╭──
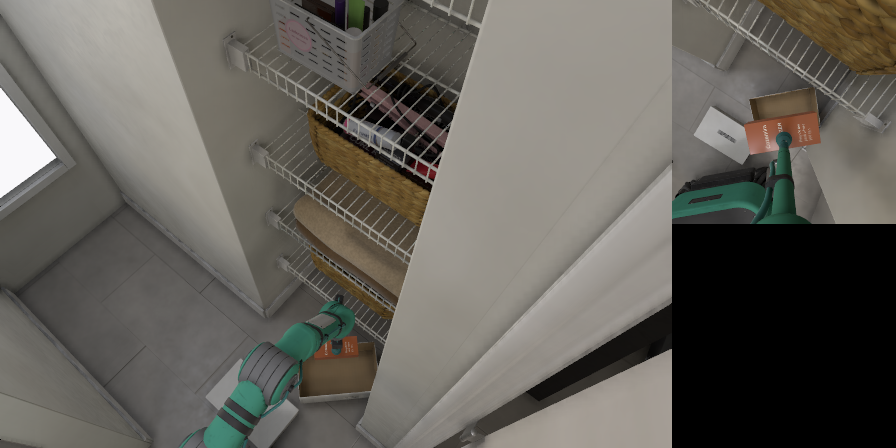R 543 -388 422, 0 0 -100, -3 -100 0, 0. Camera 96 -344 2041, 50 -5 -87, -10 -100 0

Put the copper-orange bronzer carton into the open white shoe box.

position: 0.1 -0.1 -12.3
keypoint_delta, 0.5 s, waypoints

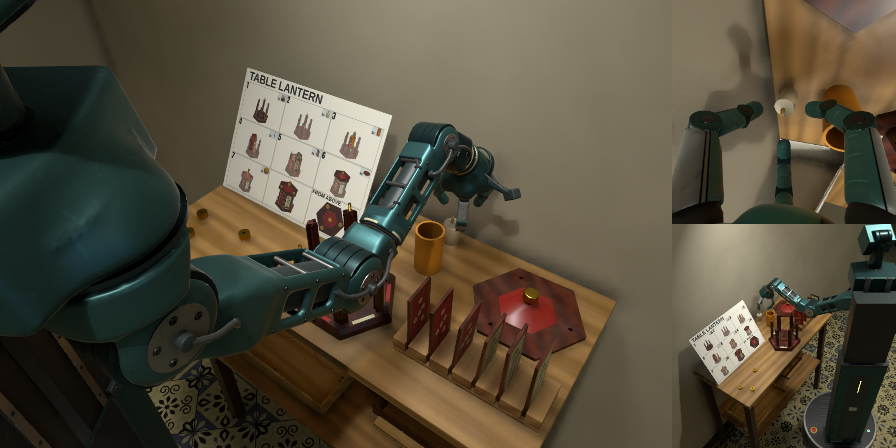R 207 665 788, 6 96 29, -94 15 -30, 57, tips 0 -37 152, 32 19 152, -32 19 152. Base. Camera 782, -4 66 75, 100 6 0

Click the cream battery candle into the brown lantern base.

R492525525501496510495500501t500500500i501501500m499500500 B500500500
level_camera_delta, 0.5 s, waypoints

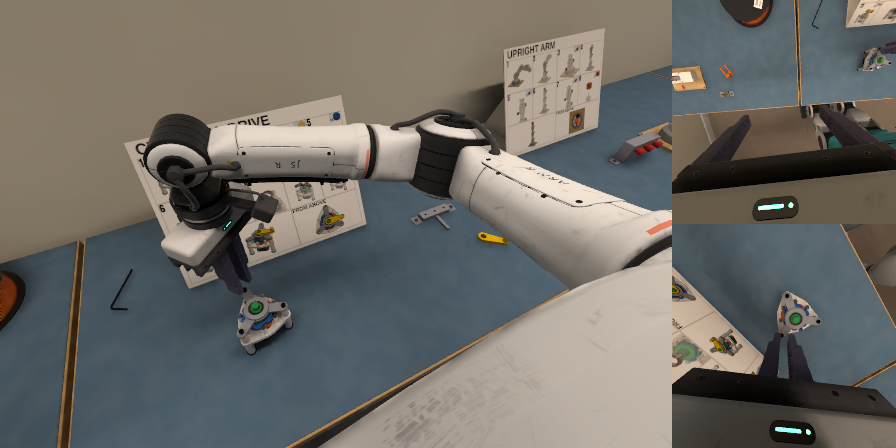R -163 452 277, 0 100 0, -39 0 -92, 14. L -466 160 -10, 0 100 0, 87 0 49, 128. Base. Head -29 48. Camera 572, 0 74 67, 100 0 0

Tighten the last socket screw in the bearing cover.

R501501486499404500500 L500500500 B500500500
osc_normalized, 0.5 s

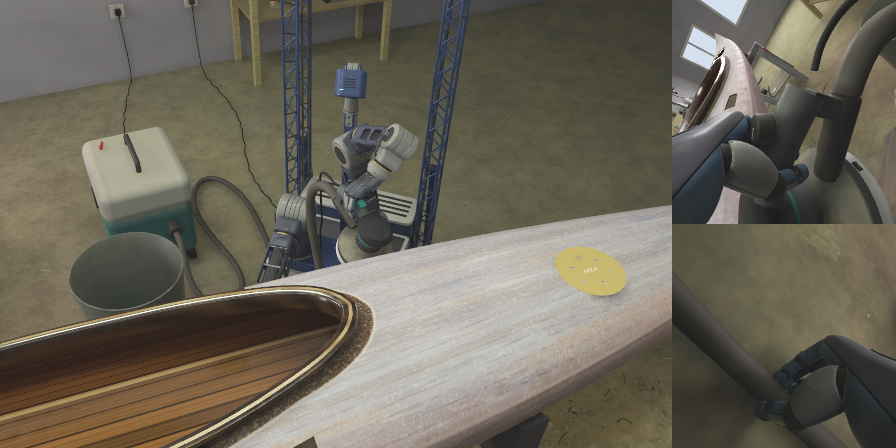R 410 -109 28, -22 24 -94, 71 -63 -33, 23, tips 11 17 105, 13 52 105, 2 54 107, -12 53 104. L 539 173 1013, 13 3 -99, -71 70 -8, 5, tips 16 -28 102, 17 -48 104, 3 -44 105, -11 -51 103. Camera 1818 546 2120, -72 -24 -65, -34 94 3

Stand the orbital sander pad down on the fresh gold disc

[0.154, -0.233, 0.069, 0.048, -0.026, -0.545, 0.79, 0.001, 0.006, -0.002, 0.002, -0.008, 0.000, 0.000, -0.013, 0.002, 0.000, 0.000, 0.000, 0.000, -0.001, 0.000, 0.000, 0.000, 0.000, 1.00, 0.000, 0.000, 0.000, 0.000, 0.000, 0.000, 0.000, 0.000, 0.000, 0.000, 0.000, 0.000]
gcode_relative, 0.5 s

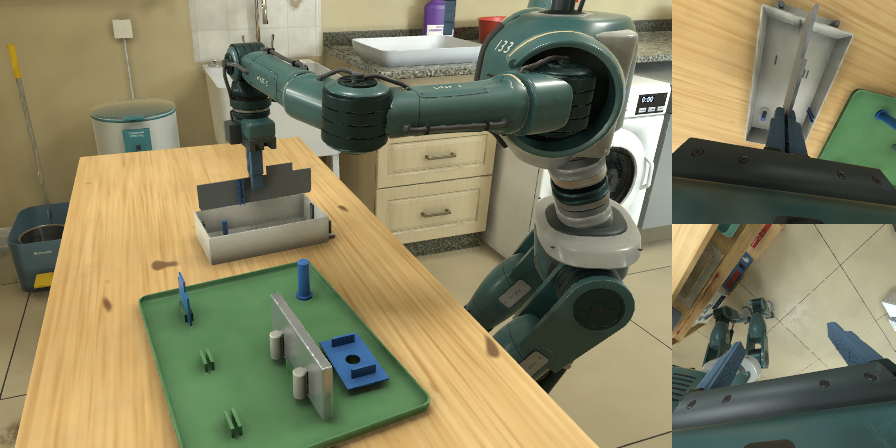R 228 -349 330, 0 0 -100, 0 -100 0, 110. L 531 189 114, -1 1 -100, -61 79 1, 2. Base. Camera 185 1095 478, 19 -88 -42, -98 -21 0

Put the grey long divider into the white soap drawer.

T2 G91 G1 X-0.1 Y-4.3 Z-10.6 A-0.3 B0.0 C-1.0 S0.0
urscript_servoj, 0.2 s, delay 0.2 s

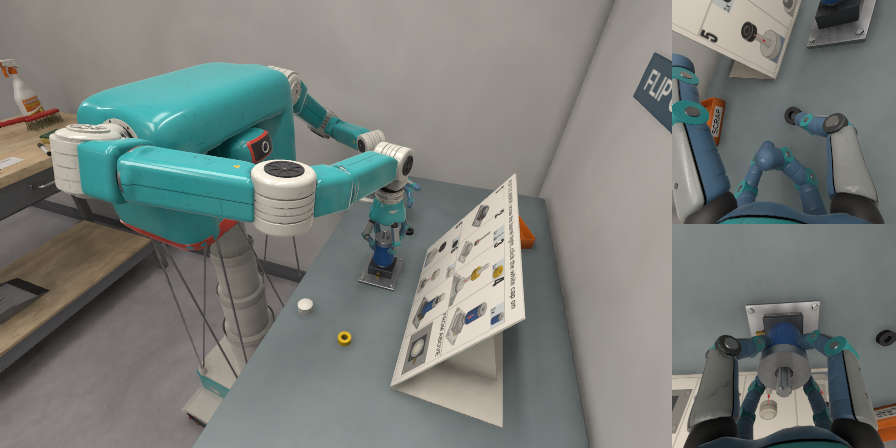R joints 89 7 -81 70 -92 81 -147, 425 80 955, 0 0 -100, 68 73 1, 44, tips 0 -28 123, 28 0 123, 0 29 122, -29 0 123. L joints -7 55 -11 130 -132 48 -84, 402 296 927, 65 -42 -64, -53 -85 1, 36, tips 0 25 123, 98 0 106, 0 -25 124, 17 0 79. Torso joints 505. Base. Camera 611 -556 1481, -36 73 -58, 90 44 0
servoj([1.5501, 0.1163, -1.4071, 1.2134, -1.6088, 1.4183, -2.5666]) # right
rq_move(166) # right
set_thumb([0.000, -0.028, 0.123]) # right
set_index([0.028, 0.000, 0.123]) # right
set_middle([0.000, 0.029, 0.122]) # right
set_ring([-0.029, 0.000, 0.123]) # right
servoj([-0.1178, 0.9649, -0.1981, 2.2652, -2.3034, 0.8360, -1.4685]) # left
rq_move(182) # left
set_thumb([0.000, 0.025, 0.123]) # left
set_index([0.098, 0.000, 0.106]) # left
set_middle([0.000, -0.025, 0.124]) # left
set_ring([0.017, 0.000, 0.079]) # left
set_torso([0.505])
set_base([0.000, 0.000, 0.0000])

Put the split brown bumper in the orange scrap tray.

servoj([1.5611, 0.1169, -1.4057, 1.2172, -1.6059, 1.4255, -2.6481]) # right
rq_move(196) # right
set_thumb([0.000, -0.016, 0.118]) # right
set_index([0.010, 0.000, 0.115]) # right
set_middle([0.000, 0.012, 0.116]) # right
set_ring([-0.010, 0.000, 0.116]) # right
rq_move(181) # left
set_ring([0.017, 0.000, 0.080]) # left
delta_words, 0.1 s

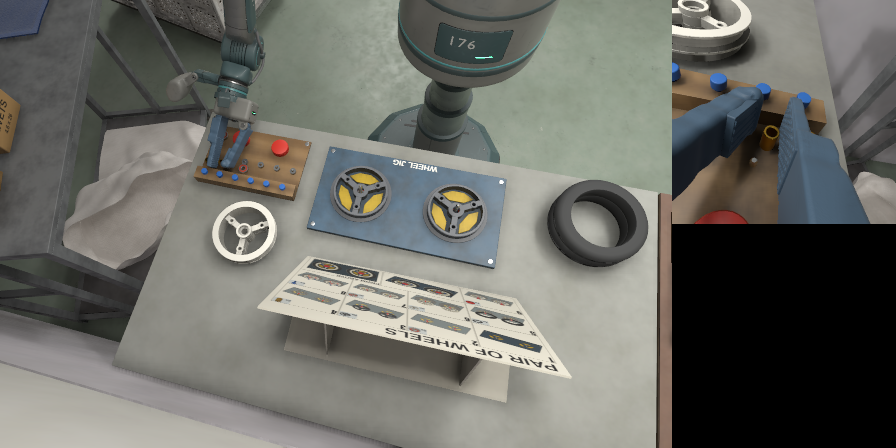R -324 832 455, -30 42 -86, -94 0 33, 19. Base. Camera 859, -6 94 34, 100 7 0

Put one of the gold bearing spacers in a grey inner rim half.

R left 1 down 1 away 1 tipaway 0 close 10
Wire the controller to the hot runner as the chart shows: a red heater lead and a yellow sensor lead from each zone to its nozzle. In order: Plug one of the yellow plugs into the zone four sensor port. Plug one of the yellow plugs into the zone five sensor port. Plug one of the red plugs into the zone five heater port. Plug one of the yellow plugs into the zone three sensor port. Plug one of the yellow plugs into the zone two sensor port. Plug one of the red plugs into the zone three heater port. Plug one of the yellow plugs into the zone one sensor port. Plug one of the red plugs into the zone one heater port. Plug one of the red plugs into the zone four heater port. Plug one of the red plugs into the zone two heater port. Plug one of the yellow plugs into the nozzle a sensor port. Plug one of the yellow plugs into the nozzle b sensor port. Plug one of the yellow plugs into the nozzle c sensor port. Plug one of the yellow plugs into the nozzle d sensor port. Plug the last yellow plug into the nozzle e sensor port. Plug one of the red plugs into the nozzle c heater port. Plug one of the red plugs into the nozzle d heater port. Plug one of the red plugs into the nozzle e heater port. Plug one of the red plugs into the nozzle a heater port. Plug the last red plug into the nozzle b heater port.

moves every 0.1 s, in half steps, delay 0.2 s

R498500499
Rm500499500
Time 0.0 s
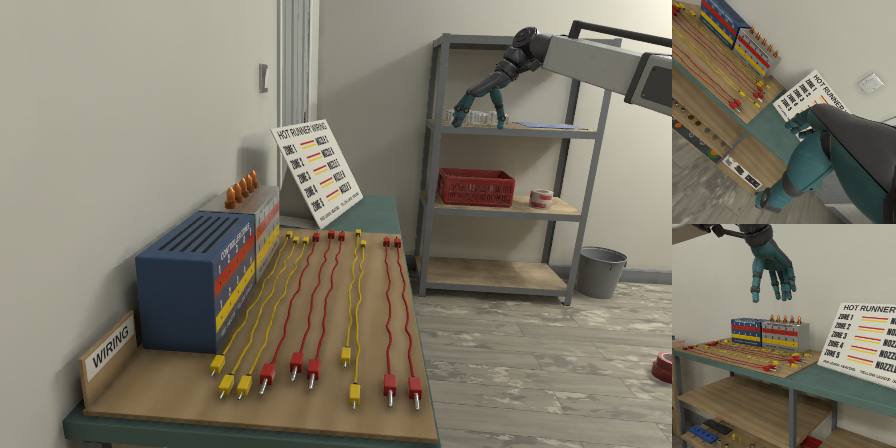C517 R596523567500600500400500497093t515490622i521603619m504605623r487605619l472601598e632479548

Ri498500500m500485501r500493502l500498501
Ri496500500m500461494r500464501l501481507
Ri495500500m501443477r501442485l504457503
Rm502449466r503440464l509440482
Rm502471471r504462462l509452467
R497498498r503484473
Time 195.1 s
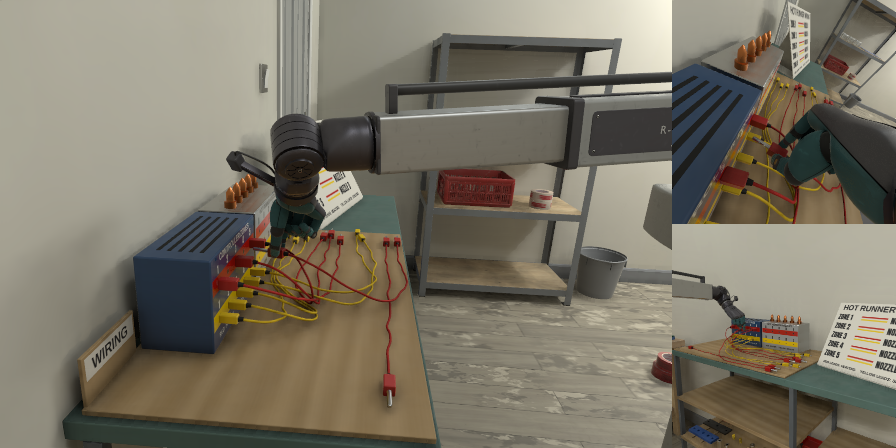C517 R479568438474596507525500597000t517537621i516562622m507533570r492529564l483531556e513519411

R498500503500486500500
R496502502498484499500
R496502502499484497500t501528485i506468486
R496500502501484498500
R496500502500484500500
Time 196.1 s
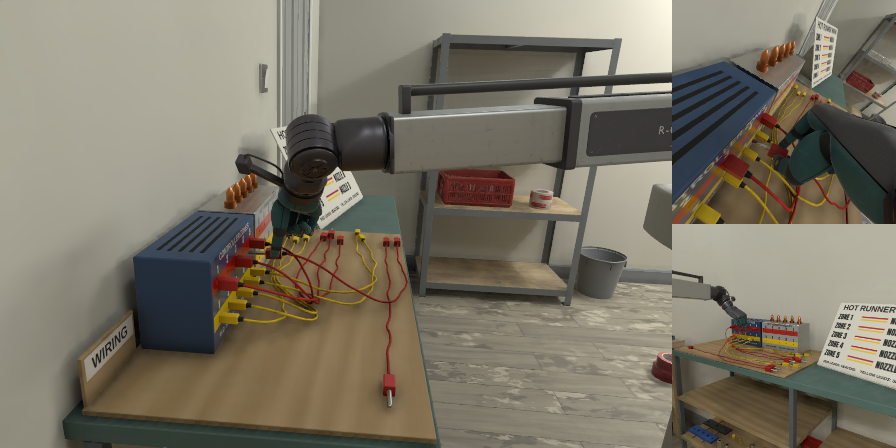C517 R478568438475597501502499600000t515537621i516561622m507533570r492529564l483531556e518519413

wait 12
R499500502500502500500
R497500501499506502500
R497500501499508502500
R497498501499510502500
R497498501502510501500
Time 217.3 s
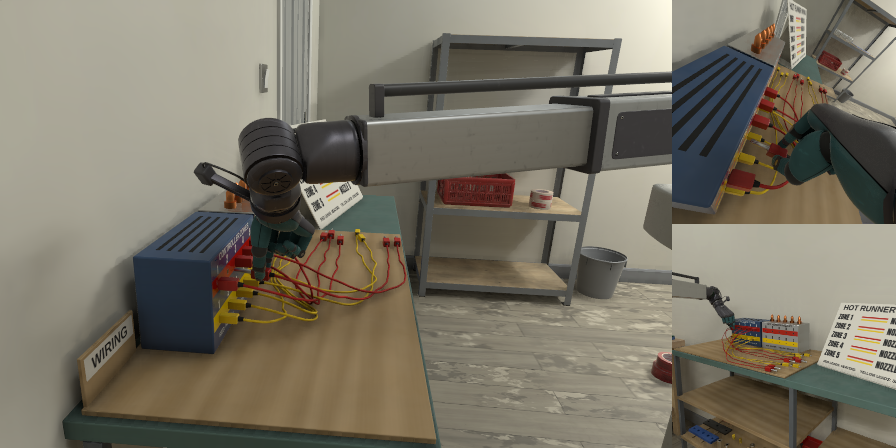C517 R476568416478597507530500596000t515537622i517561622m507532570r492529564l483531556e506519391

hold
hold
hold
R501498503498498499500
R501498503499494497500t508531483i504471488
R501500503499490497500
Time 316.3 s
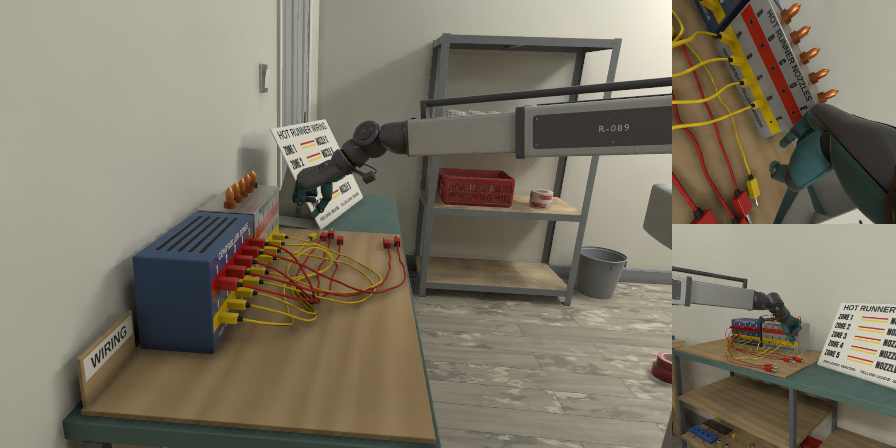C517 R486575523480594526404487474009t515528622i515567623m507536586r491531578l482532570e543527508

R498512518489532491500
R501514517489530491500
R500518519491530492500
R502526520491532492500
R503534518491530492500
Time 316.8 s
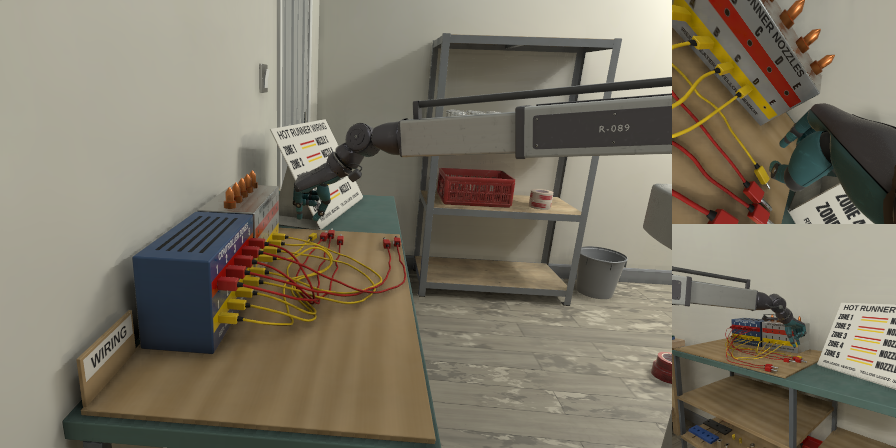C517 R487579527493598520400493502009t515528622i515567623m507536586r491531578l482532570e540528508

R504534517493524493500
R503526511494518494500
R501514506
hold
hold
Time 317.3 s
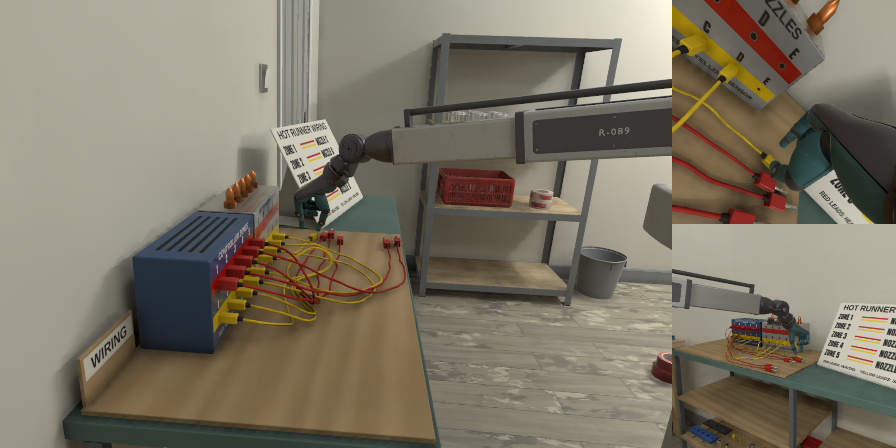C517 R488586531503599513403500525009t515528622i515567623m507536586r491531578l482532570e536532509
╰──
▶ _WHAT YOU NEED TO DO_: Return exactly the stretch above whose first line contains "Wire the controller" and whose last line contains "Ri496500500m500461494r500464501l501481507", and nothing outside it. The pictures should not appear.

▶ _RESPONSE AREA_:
Wire the controller to the hot runner as the chart shows: a red heater lead and a yellow sensor lead from each zone to its nozzle. In order: Plug one of the yellow plugs into the zone four sensor port. Plug one of the yellow plugs into the zone five sensor port. Plug one of the red plugs into the zone five heater port. Plug one of the yellow plugs into the zone three sensor port. Plug one of the yellow plugs into the zone two sensor port. Plug one of the red plugs into the zone three heater port. Plug one of the yellow plugs into the zone one sensor port. Plug one of the red plugs into the zone one heater port. Plug one of the red plugs into the zone four heater port. Plug one of the red plugs into the zone two heater port. Plug one of the yellow plugs into the nozzle a sensor port. Plug one of the yellow plugs into the nozzle b sensor port. Plug one of the yellow plugs into the nozzle c sensor port. Plug one of the yellow plugs into the nozzle d sensor port. Plug the last yellow plug into the nozzle e sensor port. Plug one of the red plugs into the nozzle c heater port. Plug one of the red plugs into the nozzle d heater port. Plug one of the red plugs into the nozzle e heater port. Plug one of the red plugs into the nozzle a heater port. Plug the last red plug into the nozzle b heater port.

moves every 0.1 s, in half steps, delay 0.2 s

R498500499
Rm500499500
Time 0.0 s
C517 R596523567500600500400500497093t515490622i521603619m504605623r487605619l472601598e632479548

Ri498500500m500485501r500493502l500498501
Ri496500500m500461494r500464501l501481507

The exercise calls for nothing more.